Opinion
19-cv-06164 (DLI) (RML)
06-28-2021
MEMORANDUM & ORDER
DORA L. IRIZARRY, United States District Judge
Jacob Klein (“Plaintiff”) brings this putative class action against Forster & Garbus, LLP (“Defendant”), alleging violations of the Fair Debt Collection Practices Act (“FDCPA”), 15 U.S.C. § 1692, et seq. See, Compl., Docket (“Dkt.”) Entry No. 1. Defendant moved for judgment on the pleadings pursuant to Federal Rule of Civil Procedure 12(c). See, Mem. of Law in Supp. of Mot. for J. on the Pleadings (“Def. Mem.”), Dkt. Entry No. 16-1. Plaintiff opposed the motion. See, Pl.'s Mem. of Law in Supp. of its Opp'n to Def.'s Mot. to Dismiss Under Fed.R.Civ.P. 12(B)(6) [sic] (“Pl. Opp'n”), Dkt. Entry No. 16-2. Defendant replied. See, Mem. of Law in Reply to Pl.'s Opp'n to Def.'s Mot. for J. on the Pleadings (“Def. Reply”), Dkt. Entry No. 16-3. After the motion was fully briefed, with leave of the Court, Defendant filed a letter to supplement its motion for judgment on the pleadings, which it withdrew subsequently. See, Dkt. Entry No. 18; Order dated February 1, 2021; Dkt. Entry Nos. 19-21. For the reasons set forth below, Defendant's motion for judgment on the pleadings is granted, and the Complaint is dismissed in its entirety.

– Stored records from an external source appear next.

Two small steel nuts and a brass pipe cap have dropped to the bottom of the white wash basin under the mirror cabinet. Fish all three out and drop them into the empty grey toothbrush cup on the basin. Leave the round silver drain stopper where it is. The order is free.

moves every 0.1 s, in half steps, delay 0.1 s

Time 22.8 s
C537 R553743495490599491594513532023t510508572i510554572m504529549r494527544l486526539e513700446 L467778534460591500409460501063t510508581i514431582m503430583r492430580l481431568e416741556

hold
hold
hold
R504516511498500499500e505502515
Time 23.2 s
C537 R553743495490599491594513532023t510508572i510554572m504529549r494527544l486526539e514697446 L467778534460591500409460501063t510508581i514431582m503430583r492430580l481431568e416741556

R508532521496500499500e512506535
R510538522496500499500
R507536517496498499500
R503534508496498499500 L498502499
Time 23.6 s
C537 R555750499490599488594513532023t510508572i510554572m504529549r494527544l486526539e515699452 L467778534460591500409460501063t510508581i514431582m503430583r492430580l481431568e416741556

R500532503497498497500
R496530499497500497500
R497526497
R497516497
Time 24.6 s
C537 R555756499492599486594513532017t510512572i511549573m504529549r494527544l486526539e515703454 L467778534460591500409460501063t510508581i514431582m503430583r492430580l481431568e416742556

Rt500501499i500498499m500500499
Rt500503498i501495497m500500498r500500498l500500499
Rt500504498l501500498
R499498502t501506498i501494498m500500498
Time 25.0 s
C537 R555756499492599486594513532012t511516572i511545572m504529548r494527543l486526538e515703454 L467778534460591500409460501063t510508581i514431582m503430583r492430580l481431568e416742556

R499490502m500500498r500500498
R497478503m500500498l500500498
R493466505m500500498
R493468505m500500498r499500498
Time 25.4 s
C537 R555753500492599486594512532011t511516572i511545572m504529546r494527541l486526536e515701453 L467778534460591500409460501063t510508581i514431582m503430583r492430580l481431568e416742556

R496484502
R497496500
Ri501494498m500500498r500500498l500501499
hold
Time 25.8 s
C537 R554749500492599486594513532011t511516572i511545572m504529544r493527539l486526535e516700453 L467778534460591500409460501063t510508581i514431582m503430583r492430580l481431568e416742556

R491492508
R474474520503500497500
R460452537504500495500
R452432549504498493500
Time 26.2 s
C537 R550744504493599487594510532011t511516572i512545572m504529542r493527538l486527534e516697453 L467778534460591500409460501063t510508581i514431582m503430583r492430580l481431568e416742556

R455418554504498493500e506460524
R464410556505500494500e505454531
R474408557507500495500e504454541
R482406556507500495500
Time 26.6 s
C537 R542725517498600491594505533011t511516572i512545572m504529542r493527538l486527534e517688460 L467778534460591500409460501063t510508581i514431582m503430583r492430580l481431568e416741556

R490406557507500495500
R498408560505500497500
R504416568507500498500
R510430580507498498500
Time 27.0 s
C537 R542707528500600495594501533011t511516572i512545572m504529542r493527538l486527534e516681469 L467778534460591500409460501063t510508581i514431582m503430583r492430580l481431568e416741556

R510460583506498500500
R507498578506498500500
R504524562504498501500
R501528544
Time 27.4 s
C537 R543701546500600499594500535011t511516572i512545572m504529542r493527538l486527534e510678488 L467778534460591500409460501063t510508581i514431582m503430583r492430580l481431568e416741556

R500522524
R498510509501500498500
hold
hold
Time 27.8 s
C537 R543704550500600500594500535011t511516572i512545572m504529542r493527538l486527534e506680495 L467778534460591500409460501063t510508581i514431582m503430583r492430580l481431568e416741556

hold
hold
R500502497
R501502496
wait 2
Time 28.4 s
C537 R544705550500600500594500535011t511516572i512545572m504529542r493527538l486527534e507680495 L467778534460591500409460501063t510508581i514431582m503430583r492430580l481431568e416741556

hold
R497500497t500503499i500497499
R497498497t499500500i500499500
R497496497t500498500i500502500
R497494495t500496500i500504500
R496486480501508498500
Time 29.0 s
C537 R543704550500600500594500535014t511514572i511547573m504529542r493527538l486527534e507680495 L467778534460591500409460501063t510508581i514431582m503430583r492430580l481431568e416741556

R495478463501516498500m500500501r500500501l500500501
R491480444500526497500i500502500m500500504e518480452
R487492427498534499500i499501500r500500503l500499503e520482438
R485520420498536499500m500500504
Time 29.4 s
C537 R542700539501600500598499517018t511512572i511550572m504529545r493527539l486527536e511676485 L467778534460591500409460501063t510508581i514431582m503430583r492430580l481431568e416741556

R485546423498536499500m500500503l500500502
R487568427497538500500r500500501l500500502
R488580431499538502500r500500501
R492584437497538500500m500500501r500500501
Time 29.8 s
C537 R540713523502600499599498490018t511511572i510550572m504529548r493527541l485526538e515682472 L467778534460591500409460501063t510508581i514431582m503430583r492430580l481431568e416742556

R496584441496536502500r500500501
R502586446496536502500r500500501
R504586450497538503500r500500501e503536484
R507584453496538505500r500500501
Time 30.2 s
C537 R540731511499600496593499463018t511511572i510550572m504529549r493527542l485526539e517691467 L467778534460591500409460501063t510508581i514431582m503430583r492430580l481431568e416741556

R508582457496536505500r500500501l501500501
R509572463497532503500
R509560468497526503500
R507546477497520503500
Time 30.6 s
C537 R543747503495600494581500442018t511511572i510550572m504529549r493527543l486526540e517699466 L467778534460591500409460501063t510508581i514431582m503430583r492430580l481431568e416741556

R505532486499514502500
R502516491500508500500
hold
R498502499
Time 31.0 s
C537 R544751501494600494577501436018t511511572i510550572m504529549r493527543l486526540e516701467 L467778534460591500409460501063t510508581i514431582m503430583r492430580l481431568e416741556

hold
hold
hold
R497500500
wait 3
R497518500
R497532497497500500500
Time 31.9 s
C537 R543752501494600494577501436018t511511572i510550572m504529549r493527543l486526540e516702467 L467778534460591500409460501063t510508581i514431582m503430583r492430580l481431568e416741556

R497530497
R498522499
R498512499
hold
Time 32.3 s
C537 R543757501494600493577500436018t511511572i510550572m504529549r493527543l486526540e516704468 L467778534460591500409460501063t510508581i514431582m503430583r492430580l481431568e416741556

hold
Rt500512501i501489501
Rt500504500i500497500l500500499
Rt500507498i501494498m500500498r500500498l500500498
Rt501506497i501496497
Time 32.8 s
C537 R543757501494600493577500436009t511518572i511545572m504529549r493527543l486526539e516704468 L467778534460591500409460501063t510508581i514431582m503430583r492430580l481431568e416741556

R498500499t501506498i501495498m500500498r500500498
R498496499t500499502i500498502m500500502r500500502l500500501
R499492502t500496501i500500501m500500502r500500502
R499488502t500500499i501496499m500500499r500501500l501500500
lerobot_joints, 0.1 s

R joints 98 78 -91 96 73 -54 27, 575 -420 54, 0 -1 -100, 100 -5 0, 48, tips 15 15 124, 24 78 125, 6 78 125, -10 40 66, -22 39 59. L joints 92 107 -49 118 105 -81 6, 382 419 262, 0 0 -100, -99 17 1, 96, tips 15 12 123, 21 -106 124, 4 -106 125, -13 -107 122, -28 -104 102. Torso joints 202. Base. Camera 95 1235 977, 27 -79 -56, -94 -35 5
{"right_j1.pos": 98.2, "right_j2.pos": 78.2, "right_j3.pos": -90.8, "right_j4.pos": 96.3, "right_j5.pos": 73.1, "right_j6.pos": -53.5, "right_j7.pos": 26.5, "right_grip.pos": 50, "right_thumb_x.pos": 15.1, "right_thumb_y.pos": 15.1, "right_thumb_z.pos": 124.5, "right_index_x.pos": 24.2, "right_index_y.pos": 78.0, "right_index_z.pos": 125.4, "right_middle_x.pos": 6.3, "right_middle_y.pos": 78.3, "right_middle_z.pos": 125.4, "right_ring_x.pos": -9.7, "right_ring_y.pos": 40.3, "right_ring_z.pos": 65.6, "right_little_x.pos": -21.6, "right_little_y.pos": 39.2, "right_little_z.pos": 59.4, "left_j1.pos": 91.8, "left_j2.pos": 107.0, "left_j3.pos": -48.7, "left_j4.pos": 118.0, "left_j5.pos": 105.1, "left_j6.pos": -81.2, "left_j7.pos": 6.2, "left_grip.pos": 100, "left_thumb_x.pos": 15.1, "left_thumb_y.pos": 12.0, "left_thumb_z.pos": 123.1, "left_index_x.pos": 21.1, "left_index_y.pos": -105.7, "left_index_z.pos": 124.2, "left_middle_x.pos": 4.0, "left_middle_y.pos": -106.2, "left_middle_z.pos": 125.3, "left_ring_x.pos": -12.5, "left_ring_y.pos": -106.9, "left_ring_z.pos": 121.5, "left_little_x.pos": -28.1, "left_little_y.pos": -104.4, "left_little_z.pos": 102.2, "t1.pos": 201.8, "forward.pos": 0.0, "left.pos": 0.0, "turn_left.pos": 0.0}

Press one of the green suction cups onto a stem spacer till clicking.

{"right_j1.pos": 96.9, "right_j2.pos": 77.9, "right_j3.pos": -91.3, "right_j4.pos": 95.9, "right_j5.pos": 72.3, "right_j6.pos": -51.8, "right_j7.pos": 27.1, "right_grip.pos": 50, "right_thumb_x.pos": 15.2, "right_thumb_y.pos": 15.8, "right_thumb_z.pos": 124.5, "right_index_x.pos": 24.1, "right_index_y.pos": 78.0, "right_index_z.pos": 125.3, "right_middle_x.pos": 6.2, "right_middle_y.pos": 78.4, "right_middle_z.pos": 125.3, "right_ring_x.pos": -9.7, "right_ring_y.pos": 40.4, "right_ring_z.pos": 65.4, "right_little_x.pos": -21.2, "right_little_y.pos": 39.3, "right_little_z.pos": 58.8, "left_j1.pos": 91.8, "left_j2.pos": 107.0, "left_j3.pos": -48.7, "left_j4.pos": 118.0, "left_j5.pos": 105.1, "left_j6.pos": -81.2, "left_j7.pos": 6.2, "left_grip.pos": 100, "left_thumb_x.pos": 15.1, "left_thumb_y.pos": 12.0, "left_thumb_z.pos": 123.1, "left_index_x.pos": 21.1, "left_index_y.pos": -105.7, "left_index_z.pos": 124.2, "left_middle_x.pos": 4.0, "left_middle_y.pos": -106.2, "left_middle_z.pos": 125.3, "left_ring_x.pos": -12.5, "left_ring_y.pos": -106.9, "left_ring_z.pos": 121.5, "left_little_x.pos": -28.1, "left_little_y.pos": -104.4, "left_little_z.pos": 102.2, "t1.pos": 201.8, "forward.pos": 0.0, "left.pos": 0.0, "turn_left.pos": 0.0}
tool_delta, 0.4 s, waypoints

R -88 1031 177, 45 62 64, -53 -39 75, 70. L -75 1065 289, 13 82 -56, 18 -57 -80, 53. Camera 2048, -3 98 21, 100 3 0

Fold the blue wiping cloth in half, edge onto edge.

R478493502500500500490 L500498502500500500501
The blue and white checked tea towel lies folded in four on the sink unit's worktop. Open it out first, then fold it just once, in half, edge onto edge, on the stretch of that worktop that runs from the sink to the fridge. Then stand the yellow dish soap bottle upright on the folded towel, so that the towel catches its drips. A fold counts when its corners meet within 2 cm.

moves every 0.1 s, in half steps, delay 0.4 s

Plaintiff also names “John Does l-25” to represent “individuals and businesses alleged for the purpose of substituting names of Defendants whose identities will be disclosed in discovery and should be made parties to this action.” Id. at ¶ 11.
BACKGROUND
The following facts are taken from the Complaint and are accepted as true for purposes of this decision. See, DeJesus v. HF Mgmt. Servs., LLC, 726 F.3d 85, 87 (2d Cir. 2013). Plaintiff is an individual residing in Brooklyn, New York, and Defendant, a New York LLP, is a “debt collector” under the FDCPA. See, Compl. at ¶¶ 7-8. Defendant sent Plaintiff a collection letter (the “Letter”), dated February 6, 2019, regarding a debt that Plaintiff allegedly owed to Discover Bank. Id. at ¶ 28; Compl., Ex. A, Dkt. Entry No. 1-1.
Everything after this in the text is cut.